Il nostro primo obiettivo era di comunicazione, ovvero cercare di cambiare il paradigma culturale. Poi abbiamo capito che dovevamo sporcarci le mani, perché, oltre alla conoscenza dei diritti, c’è anche bisogno di mettersi in rete. Innanzitutto, Fondazione Tetrabondi intende lavorare negli spazi pubblici, negli uffici, nel design urbano. Per questo organizziamo “passeggiate inclusive”, collaboriamo con l’Ordine degli architetti, promuoviamo l’apertura di palestre pubbliche per lo “sport adattato” e lo sport di squadra in carrozzina, organizziamo visite guidate dei Fori imperiali in Jolette Kids (una speciale carrozzina “fuoristrada”), gare di tricicli adattati per bambini con disabilità, e tanto altro. E poi pensiamo di poter contribuire a cambiare lo sguardo sulla disabilità anche attraverso il gioco, dando la possibilità alle persone di divertirsi su ausili che solitamente sono considerati strumenti di costrizione e di dolore ma che, invece, si possono utilizzare come normalissimi strumenti di spostamento, gioco, divertimento, perfino di adrenalina. Per questo abbiamo costruito uno skatepark accessibile, dove ci si può lanciare dalle rampe anche con la sedia a rotelle! E, infine, c’è l’assistenza alle famiglie che si trovano sempre sole. Recentemente abbiamo attivato uno sportello di orientamento legale per famiglie con bambini che necessitano di assistenza infermieristica e che devono accedere a scuola. Lavoriamo con un’avvocata, che è un’esperta nazionale di diritto della disabilità, che ci affianca.

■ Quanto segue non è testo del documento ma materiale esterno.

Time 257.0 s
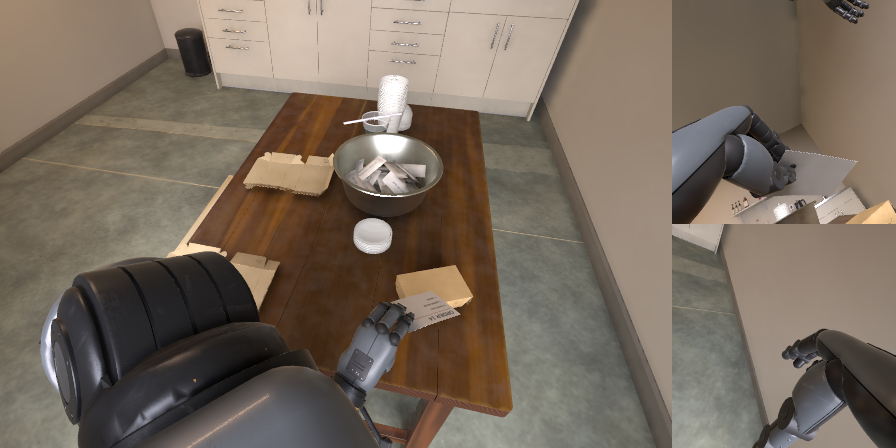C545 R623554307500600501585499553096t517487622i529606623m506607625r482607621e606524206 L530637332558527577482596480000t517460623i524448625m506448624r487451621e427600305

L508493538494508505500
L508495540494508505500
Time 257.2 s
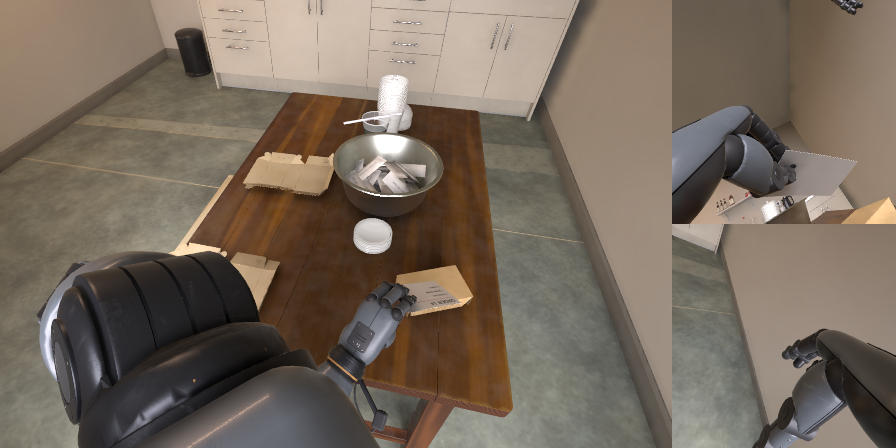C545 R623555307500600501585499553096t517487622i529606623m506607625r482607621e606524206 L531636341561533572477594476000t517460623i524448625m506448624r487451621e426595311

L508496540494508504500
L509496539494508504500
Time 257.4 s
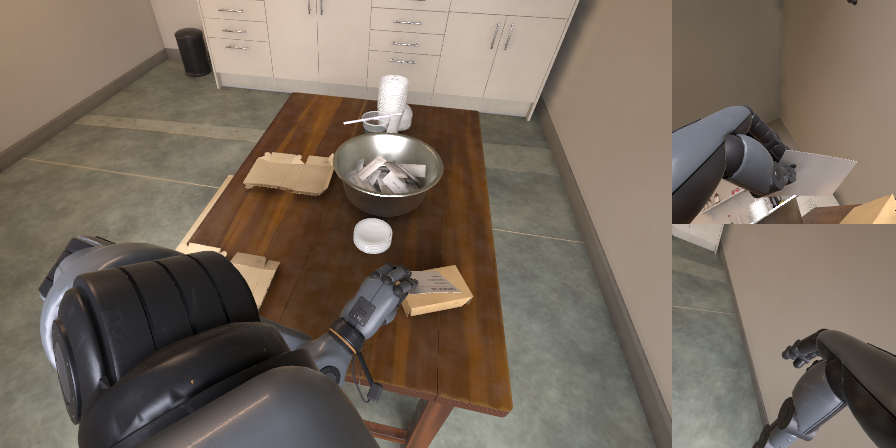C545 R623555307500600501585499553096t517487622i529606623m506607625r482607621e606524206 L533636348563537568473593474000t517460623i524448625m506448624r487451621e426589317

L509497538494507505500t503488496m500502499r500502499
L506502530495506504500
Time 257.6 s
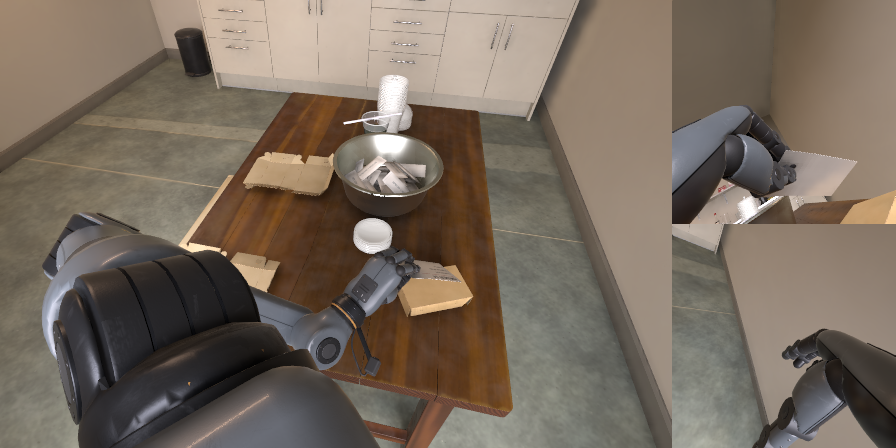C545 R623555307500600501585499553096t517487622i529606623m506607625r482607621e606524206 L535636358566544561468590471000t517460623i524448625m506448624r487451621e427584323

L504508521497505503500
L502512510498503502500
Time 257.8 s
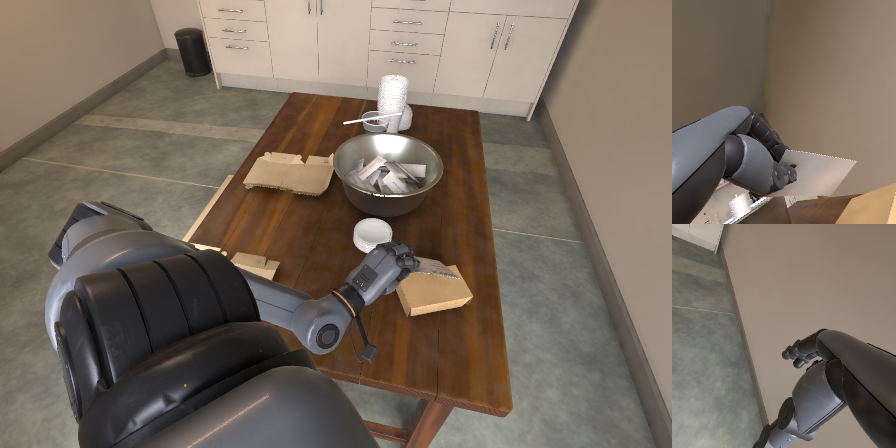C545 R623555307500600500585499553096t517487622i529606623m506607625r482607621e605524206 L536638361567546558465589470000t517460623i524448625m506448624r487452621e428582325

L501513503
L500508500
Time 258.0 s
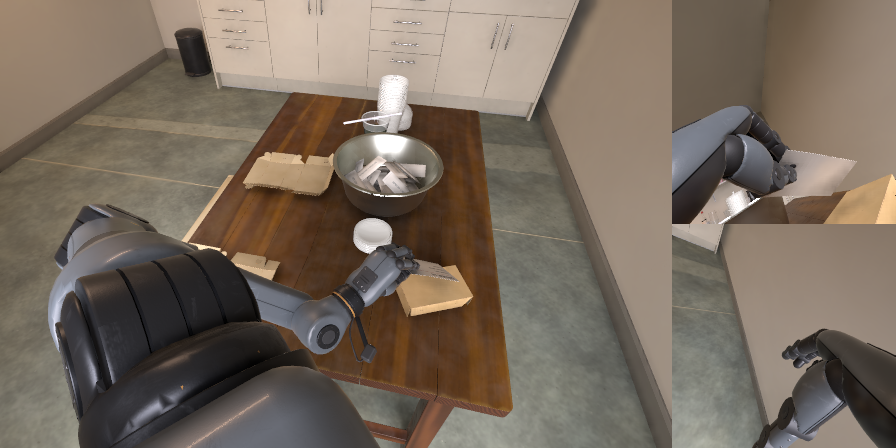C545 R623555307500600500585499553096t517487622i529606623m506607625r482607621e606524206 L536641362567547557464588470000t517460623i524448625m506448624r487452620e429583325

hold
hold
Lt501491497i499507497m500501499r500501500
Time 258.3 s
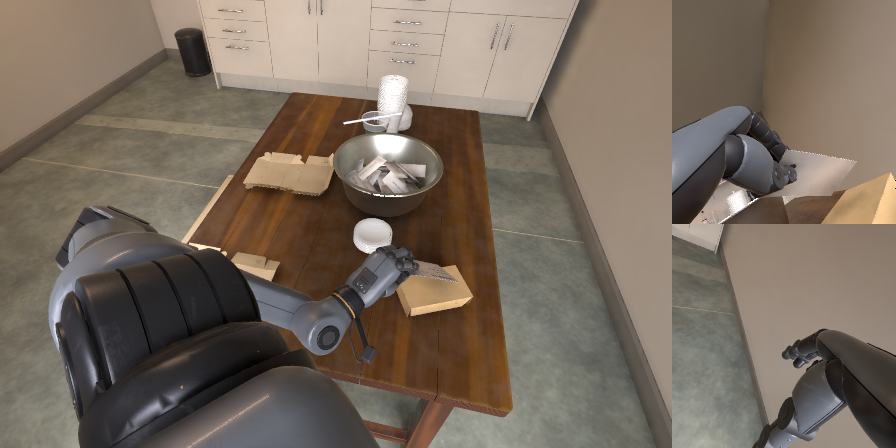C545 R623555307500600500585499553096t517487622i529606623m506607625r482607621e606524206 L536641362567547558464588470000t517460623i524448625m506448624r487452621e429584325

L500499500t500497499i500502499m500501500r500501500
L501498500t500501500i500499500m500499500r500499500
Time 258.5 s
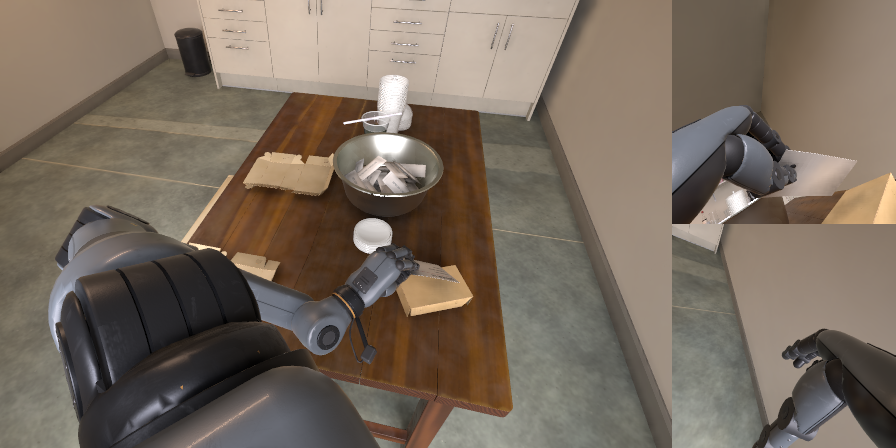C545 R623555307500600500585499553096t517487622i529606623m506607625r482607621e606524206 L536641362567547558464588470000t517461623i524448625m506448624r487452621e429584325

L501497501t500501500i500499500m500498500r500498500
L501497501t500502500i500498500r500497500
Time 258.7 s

Finora abbiamo parlato di Stato e di famiglie. Qual è il ruolo del Terzo settore?
Sul tema della disabilità il Terzo settore nasce e cresce per coprire un vuoto lasciato dallo Stato. Ma non possiamo aspettarci che faccia tutto da solo. Neanche tutti insieme avremmo mai le forze – né la voglia – per sostituirci al Pubblico. È lo Stato che deve garantire tutti i diritti delle persone disabili! Questo non riguarda solo la cura. Ci sono alcuni progetti nazionali di vita indipendente e di coabitazione, di inserimento alla vita lavorativa, sessuale, relazionale, abitativa, ma non bastano. Lo ripeto: il Terzo settore non può sostituire lo Stato. Ma lo Stato dal Terzo settore può apprendere tantissimo, in termini di idee, esperienze, competenze, buone pratiche, studio, impegno, e capacità di fare rete. Ma è ovvio che tutta questa ricchezza da sola non basta. Noi dovremmo essere puntigliosi nel continuare a pretendere una società che valga per tutti. E dovremmo continuare a farlo, non solo con la rabbia e il rancore che ogni tanto ci prende ma con gioia e festosamente. Io non voglio sostituirmi allo Stato, ma pretendo che ognuno si assuma le proprie responsabilità, mettendoci del suo: lo Stato per garantire i diritti, la società per imparare a riconoscere la pluralità dei bisogni.